广告短信不断,推销电话不停,广州市民杨先生不堪垃圾信息袭扰,将中国电信告上法庭,要求认定对方侵犯个人隐私权。9月6日,本案在广州中院二审开庭,被告运营商律师称,广告信息某种程度上可以给生活带来便捷,是否为垃圾信息见仁见智。
从常识和常理分析,消费者花钱购买通信商提供的服务,就有获得免打扰的权利。从传播途径来说,大量垃圾短信完全是通过通信商发出的,通信商有消除垃圾短信的义务;从保护个人隐私和通信畅通的角度来看,通信商至少对垃圾短信有放纵之嫌,本身难辞其咎。
但常理归常理,在现实生活中,对类似垃圾短信的侵扰,消费者想维权的时候却往往感到有心无力。要么“投诉无门”,不知道究竟该找谁(通信商完全可以踢皮球),要么维权成本过高,就像上述市民杨先生采取的诉讼途径那样,耗费了大量精力和时间,结果如何却依然“一波三折”。
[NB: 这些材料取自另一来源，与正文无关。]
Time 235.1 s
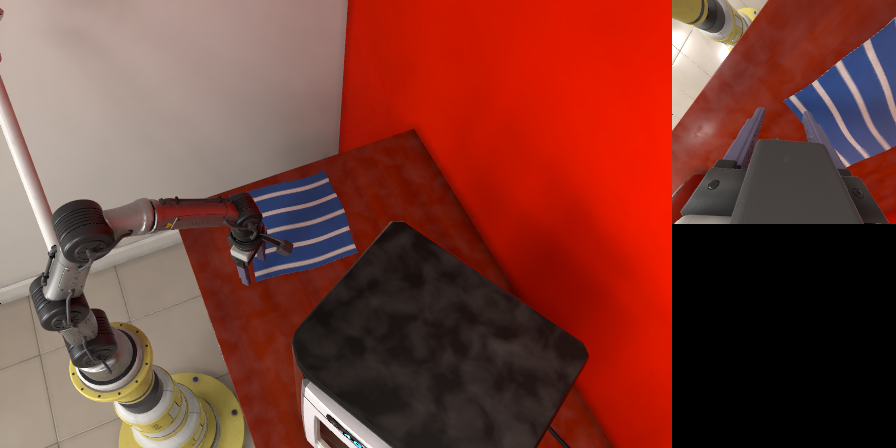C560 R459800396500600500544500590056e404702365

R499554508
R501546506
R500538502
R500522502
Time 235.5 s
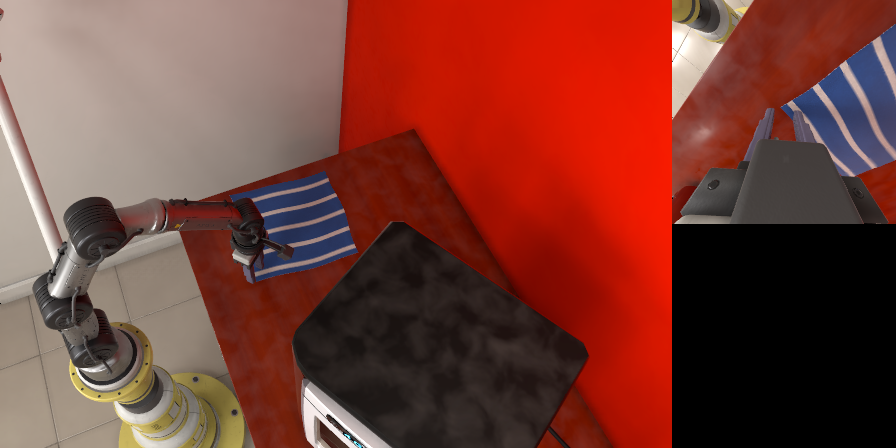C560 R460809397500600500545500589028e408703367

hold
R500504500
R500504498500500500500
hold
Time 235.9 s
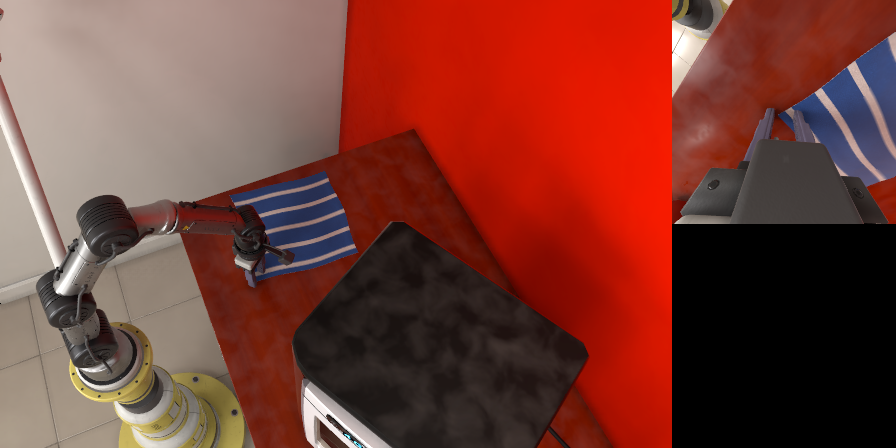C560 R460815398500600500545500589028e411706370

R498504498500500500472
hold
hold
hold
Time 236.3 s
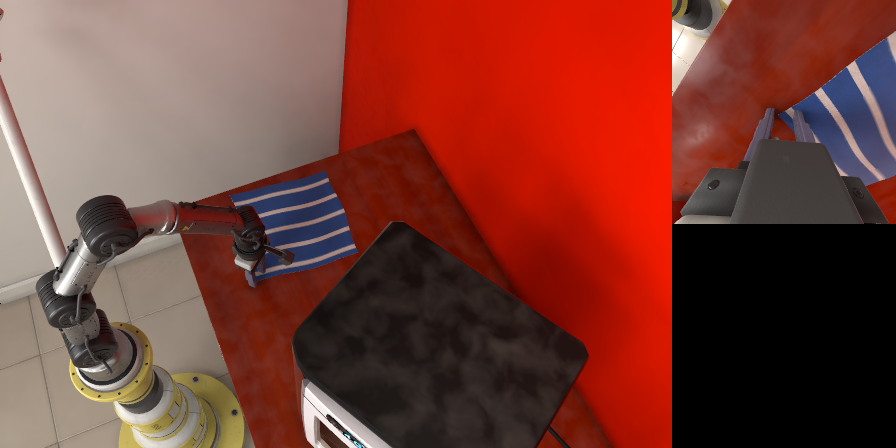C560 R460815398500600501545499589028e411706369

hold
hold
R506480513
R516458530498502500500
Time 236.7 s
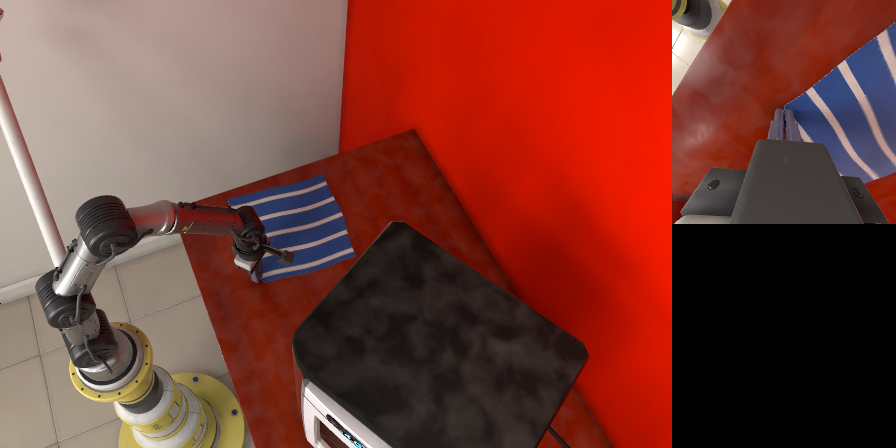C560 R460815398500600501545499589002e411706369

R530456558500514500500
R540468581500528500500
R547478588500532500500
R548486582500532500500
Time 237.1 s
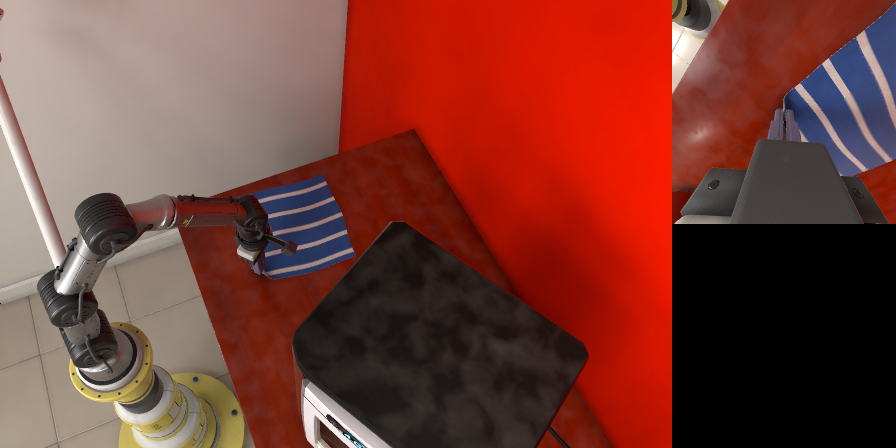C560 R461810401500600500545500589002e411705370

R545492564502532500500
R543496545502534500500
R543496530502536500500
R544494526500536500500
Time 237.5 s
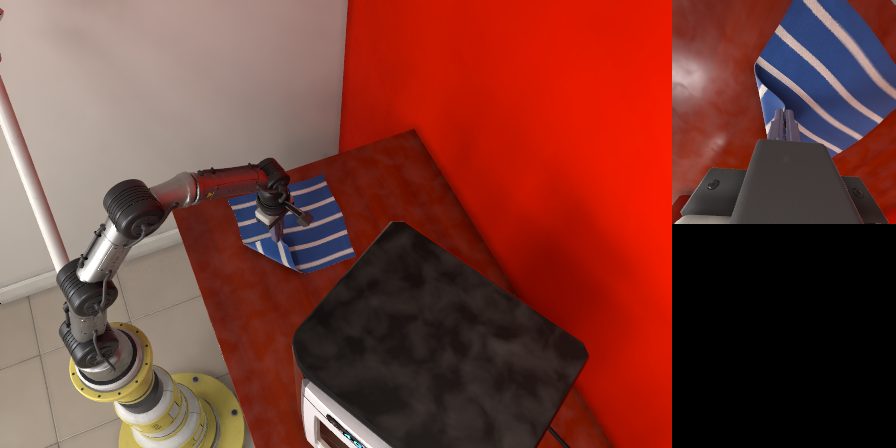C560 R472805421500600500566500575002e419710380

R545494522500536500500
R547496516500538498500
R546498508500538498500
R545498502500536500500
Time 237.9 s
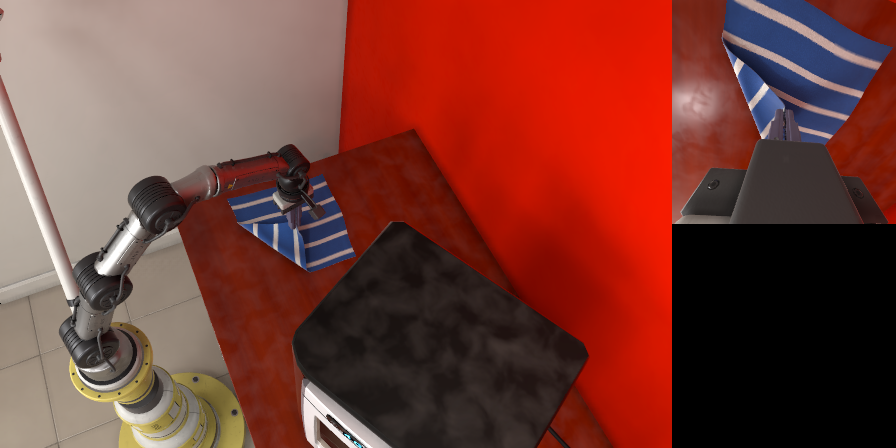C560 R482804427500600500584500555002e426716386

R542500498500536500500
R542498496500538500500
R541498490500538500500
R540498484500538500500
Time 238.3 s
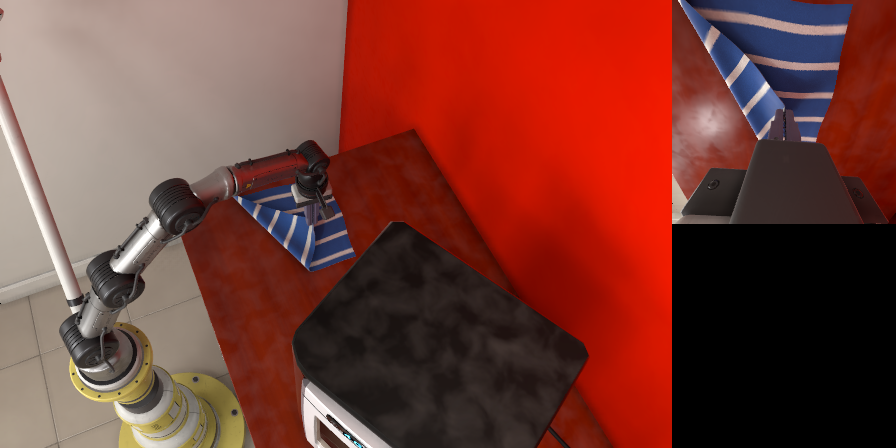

这样的维权现状显然太不正常了。
消费者是“上帝”,但一涉及具体维权,财大气粗的企业和运营商完全可以对消费者权益采取“无视”态度。就垃圾短信而言,最主要的根源在于垃圾短信的担责主体极不明确。消费者认为被垃圾短信侵害之后,可以找通信商理论,但通信商可以将“群发短信”行为归咎于个人或企业行为。在法律没有明确规定什么是垃圾短信以及运营商承担什么样的赔偿责任的情况下,消费者无法真正找到通信经营商的“把柄”。而让消费者直接找垃圾短信的群发者,也是“不可能完成的任务”。由于我国法律在遏止和打击垃圾短信方面明显缺位,即使找到群发垃圾短信者,如果当事人没有涉及刑事犯罪,也没有任何直接的追究措施。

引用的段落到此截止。